Director: Alfred Hitchcock

To quote Chris Justice: "Writing a review lauding the merits of Alfred Hitchcock's Psycho is like writing an essay on why breathing is important. Or better yet, why sex feels good." Diabolique may have unlocked the door to the modern psychological thriller, but Psycho busted it wide open, and nothing was ever the same again (certainly not the shower). Psycho is one of those movies that reveals different facets every time it is watched. Countless books have been written about the film and yet we're still coming up with new ways to talk about it. Norman Bates and his mother issues are a cultural phenomenon and Bernard Herrmann's shrieking violins still show up in a variety of odd places (including a recent Travelocity commercial). If any film had a non-negotiable place on this list, Psycho would be it. Classic-Horror.com review.


 

Speak up, folks! What are some of your favorites from a half-century ago?

You hit upon my two favorites

You hit upon my two favorites from 1960 ... "The Brides of Dracula" and "Fall of the House of Usher", but I also have a fondness for William Castle's "13 Ghosts".

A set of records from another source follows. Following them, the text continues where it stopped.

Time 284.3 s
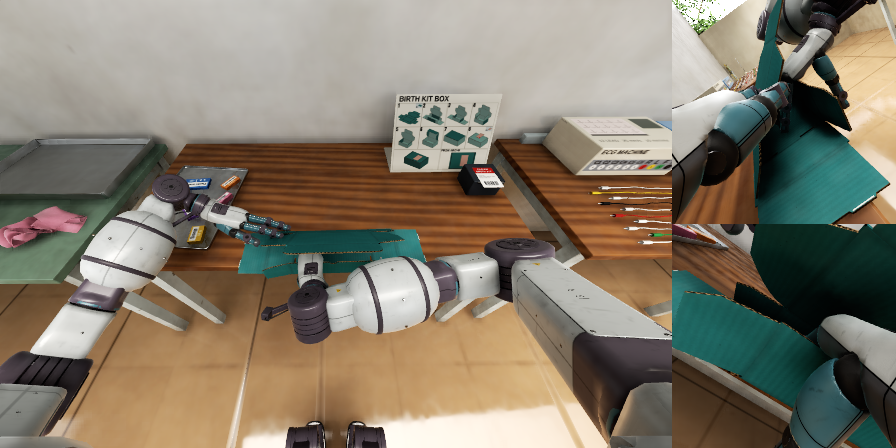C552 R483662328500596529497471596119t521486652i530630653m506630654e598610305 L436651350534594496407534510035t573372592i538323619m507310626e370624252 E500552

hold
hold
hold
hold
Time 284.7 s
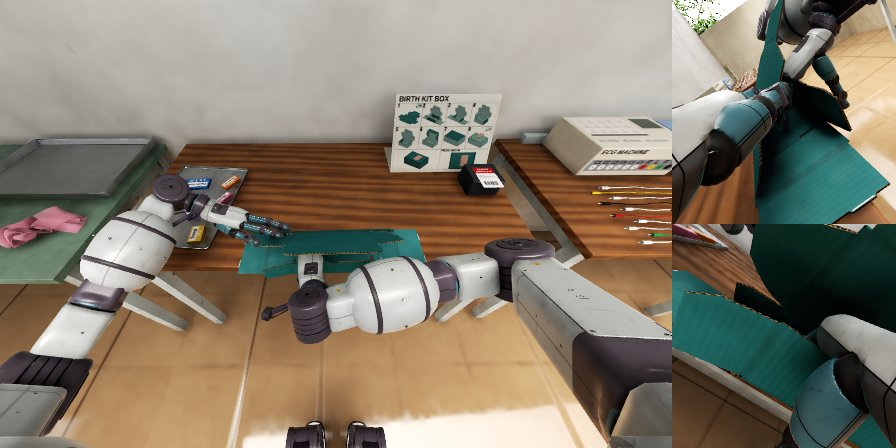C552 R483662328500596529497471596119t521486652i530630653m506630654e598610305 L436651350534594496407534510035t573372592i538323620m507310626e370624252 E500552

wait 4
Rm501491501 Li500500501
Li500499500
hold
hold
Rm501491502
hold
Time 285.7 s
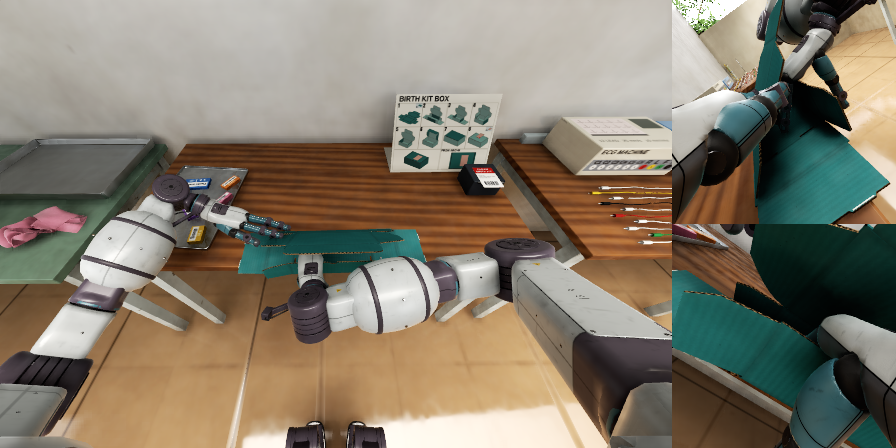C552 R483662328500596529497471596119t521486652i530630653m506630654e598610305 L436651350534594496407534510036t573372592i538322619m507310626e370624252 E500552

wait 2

Nice list. I wrote a similar

Nice list. I wrote a similar one listing ten movies from '60 on my own site several months back. The only one from this one that I didn't include was 'Jigoku', which I'll have to check out ('13 Ghosts' is present, though, Dinosaur1972). You can read it here: http://psychobabble100.wordpress.com/2010/07/25/february-16-2010-psychob...


Even though I love any movie

Even though I love any movie that features "ILLUSION-O" (13 Ghosts), the film that I think should be included in the shiverin' 6 is Village of the Damned. Brainy and scary, but especially scary.

 

@Dinosaur1972 - I haven't

@Dinosaur1972 - I haven't seen 13 Ghosts, actually. It's in my Netflix queue.

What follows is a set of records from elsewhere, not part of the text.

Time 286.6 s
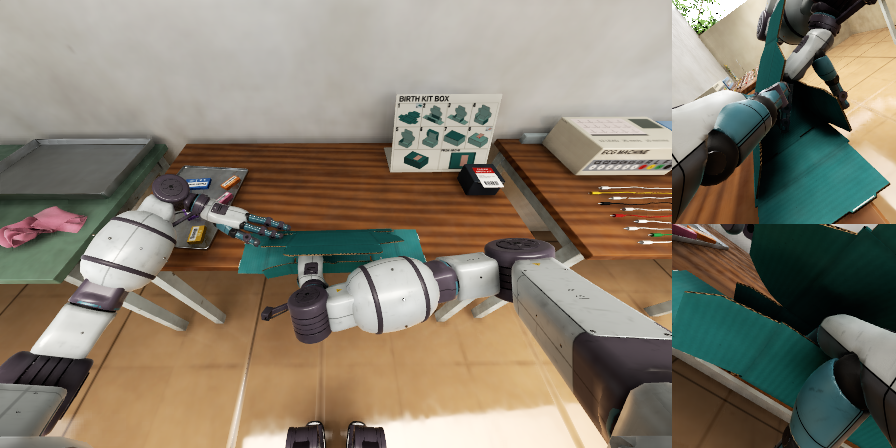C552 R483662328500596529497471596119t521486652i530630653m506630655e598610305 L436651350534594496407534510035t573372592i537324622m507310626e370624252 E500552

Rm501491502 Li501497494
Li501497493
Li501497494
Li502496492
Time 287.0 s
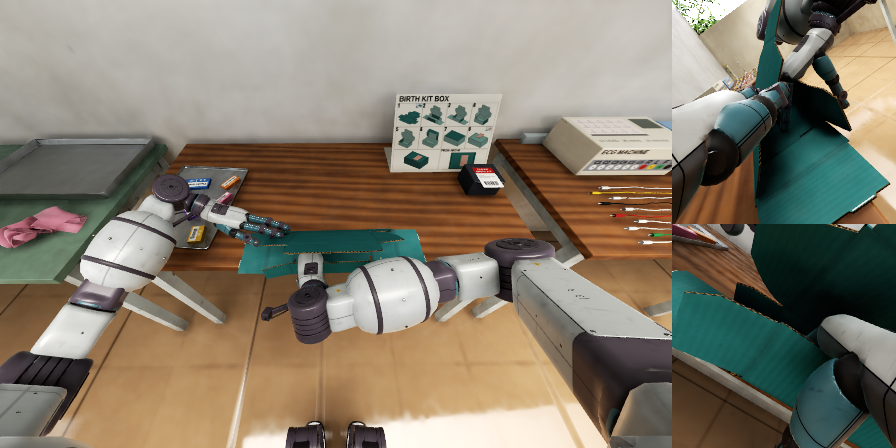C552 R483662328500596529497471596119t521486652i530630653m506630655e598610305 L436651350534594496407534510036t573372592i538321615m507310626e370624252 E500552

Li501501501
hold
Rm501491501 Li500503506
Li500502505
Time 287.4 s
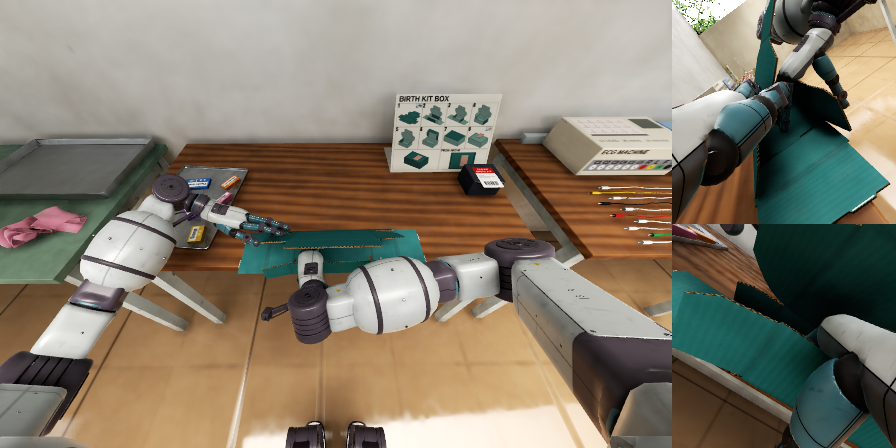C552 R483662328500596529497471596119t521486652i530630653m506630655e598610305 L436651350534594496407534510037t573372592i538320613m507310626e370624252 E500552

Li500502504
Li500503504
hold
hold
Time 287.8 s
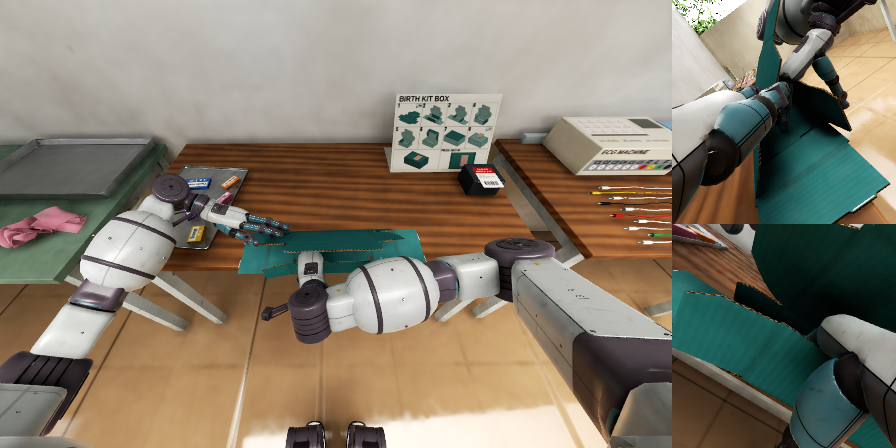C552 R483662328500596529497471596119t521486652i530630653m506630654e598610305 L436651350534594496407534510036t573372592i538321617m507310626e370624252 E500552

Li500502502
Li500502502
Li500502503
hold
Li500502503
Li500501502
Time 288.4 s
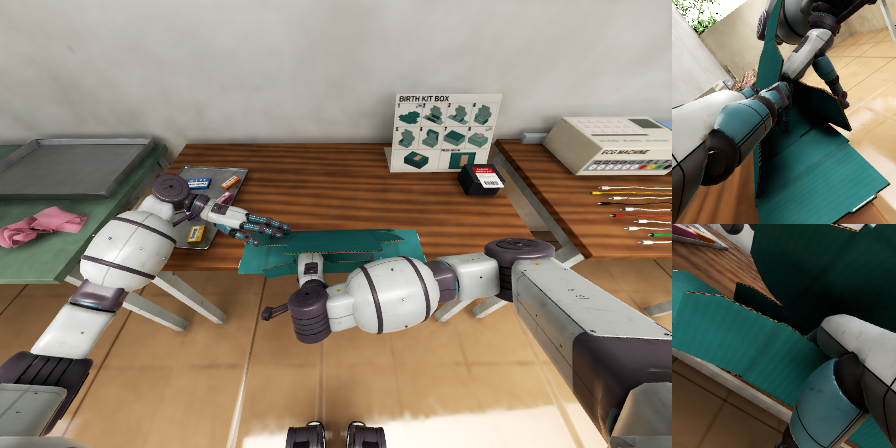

@Psychobabble Mike - Great list. Peeping Tom was one film I was kicking myself for not having a place for, but since Shiverin' 6s aren't definitive "Best ofs" and I already covered the psycho-thriller with Psycho, I left it off.

@Rich - Village of the Damned is another one I haven't seen yet, although I have it on DVD.

"He went for a little walk! You should have seen his face!"